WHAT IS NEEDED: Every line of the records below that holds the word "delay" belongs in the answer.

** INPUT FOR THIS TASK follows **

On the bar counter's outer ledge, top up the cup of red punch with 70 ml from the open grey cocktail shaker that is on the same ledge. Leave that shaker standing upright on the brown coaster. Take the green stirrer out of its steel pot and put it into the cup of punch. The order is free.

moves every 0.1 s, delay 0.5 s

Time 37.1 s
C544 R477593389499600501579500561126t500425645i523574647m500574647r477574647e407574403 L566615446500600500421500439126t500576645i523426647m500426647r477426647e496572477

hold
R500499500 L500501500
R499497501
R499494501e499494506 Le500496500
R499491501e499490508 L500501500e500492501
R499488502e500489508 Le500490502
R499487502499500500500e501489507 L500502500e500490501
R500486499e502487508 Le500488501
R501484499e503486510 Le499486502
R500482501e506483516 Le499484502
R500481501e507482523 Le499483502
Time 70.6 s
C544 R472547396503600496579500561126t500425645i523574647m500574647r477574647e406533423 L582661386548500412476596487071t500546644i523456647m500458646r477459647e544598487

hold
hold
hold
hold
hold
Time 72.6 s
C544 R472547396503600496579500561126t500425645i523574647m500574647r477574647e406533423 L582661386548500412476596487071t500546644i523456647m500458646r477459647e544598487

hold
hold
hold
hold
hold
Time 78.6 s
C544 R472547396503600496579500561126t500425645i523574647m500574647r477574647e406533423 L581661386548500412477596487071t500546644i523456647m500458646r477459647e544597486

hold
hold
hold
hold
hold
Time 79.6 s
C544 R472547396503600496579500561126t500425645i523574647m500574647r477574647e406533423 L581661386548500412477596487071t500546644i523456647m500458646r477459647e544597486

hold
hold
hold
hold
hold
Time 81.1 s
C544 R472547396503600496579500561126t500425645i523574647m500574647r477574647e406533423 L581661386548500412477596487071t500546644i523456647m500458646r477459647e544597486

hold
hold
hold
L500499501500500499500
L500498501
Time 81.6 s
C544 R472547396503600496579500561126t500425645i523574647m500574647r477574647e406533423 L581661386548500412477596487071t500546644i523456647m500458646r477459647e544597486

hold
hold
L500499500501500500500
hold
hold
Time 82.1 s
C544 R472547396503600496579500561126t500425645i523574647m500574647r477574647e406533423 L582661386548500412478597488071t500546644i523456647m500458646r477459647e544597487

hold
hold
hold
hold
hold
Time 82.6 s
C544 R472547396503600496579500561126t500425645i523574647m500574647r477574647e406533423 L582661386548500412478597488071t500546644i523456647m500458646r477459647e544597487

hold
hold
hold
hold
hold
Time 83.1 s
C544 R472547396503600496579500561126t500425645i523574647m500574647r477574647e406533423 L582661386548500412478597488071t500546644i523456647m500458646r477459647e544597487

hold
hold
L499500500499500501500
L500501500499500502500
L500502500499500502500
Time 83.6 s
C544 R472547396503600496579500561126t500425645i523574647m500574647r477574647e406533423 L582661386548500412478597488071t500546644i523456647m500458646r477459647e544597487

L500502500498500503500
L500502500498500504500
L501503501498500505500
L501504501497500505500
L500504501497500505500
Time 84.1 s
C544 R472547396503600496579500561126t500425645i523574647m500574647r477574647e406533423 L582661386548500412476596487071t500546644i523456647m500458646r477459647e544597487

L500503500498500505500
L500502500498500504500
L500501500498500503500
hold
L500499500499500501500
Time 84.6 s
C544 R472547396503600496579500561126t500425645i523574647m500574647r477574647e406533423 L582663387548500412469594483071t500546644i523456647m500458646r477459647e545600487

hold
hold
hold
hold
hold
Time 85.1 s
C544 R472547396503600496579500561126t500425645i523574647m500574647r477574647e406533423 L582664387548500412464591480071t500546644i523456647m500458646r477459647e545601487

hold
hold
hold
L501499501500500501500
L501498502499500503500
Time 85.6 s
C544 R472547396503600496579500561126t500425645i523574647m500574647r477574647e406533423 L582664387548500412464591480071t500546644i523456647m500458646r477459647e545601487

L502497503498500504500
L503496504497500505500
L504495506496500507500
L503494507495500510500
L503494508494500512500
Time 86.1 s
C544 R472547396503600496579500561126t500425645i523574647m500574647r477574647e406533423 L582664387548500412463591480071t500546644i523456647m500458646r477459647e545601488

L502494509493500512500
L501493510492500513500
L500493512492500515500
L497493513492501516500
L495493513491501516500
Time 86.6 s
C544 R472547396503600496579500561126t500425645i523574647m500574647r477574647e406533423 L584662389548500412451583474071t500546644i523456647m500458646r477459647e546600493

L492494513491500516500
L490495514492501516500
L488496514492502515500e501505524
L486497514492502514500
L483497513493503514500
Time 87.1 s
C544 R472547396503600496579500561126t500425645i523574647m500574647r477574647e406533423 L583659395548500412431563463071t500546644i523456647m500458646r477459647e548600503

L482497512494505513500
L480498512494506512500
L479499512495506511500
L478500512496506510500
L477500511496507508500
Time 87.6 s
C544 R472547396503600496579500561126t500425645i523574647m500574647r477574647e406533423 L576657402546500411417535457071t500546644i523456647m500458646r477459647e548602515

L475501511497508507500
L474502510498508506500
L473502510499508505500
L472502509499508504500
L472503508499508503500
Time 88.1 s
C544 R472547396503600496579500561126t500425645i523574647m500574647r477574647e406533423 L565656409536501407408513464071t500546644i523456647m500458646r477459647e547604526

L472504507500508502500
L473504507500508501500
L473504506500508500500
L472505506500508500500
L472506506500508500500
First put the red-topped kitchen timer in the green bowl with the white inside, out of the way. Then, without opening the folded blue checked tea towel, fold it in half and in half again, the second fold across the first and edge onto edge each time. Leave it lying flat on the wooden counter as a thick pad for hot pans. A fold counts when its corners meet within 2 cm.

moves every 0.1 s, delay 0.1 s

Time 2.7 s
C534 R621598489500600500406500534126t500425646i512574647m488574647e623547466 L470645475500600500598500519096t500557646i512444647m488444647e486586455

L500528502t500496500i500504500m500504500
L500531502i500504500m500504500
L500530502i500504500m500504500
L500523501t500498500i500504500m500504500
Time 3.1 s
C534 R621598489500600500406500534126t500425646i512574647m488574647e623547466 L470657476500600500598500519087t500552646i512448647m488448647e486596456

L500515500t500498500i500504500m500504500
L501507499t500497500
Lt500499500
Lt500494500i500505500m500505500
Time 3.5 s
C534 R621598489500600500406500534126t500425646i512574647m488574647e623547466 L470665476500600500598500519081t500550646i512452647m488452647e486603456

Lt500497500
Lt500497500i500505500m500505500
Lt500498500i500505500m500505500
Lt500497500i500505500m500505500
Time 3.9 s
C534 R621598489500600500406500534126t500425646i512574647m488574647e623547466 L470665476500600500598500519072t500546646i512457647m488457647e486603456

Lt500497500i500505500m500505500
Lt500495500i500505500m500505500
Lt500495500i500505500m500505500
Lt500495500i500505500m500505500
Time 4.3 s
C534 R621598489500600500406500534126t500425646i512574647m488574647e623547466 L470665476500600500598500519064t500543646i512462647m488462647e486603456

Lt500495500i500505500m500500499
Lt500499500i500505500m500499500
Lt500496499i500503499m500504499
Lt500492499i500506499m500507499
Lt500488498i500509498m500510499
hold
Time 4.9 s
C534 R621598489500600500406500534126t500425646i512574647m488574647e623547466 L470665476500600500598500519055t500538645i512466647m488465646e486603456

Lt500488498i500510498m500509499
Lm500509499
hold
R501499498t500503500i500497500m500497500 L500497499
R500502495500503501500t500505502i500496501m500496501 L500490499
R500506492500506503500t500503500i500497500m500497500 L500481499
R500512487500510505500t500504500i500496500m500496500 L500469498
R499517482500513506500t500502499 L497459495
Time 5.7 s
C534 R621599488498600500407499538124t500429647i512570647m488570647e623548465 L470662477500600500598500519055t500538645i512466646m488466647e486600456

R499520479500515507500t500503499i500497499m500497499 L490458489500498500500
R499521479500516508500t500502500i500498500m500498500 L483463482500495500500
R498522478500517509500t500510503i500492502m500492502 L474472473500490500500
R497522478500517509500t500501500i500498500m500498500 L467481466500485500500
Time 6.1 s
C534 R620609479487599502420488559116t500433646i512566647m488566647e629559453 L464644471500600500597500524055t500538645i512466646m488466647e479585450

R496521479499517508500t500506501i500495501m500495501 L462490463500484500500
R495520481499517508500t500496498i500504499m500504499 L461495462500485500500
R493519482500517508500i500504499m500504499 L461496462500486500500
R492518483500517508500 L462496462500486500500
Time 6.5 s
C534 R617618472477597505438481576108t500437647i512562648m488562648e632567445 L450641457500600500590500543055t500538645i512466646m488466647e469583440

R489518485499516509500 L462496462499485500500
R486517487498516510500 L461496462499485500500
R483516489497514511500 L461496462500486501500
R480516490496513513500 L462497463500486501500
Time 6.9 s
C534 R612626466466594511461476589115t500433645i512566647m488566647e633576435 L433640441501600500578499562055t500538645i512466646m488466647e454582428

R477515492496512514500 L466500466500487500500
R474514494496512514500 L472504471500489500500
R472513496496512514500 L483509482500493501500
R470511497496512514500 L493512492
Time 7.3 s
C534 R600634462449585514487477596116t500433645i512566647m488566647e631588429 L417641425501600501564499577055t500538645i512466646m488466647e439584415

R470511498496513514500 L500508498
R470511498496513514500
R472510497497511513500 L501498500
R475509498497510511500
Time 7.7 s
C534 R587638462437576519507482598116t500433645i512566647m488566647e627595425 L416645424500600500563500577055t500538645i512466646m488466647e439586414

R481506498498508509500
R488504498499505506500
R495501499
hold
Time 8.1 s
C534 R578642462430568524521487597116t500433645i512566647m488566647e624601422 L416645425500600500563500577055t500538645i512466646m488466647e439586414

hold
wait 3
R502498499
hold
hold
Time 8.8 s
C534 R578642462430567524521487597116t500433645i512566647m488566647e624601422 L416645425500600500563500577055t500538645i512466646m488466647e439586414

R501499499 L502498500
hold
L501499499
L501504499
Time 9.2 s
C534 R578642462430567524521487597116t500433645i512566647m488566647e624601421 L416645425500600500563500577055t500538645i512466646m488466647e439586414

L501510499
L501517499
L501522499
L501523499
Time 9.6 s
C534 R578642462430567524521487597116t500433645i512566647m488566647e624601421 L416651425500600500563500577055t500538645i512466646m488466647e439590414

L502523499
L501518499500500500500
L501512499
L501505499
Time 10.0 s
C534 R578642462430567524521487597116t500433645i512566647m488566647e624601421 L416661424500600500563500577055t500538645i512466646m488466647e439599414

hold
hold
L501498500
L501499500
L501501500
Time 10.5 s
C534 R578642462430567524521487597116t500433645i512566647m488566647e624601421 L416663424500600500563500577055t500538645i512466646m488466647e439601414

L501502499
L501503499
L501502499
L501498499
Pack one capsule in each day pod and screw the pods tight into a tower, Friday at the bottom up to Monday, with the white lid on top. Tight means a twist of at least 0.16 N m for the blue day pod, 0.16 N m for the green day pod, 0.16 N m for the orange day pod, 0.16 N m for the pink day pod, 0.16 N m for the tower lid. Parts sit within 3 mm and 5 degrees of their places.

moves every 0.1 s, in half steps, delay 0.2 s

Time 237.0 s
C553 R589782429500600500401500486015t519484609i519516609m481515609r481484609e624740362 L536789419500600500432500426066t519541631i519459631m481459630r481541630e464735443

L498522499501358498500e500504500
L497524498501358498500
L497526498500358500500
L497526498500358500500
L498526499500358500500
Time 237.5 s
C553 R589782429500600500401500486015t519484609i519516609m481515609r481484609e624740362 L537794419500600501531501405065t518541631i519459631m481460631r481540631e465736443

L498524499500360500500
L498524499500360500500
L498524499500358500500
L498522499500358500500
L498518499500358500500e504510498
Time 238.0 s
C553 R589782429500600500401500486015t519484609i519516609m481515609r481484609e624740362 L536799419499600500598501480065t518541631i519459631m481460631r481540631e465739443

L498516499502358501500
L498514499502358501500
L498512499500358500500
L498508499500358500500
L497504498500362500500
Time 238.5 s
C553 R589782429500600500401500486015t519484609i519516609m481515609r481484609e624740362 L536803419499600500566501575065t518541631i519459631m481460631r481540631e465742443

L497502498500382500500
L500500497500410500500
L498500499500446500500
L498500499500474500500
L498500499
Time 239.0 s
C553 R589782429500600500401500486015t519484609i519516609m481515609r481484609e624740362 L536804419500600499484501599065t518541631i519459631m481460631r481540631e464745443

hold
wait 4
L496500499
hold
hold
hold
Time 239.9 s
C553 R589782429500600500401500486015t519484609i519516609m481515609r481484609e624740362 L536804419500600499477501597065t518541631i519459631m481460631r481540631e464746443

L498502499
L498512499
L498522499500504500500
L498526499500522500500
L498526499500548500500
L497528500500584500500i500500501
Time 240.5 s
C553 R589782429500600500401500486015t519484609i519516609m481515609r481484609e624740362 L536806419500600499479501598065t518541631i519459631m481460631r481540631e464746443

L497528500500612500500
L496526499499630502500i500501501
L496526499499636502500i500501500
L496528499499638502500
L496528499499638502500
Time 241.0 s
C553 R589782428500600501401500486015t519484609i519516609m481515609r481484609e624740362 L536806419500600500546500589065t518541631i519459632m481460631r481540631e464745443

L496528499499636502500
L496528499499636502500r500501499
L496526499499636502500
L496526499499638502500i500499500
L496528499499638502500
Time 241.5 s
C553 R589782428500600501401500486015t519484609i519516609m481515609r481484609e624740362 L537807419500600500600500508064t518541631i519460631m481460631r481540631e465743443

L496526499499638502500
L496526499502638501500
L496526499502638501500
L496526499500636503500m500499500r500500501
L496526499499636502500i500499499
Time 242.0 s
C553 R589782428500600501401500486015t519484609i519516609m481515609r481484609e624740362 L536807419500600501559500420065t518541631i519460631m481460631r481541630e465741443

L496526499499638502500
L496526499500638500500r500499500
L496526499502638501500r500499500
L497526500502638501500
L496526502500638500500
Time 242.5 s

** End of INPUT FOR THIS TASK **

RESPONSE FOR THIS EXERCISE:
moves every 0.1 s, delay 0.5 s
moves every 0.1 s, delay 0.1 s
moves every 0.1 s, in half steps, delay 0.2 s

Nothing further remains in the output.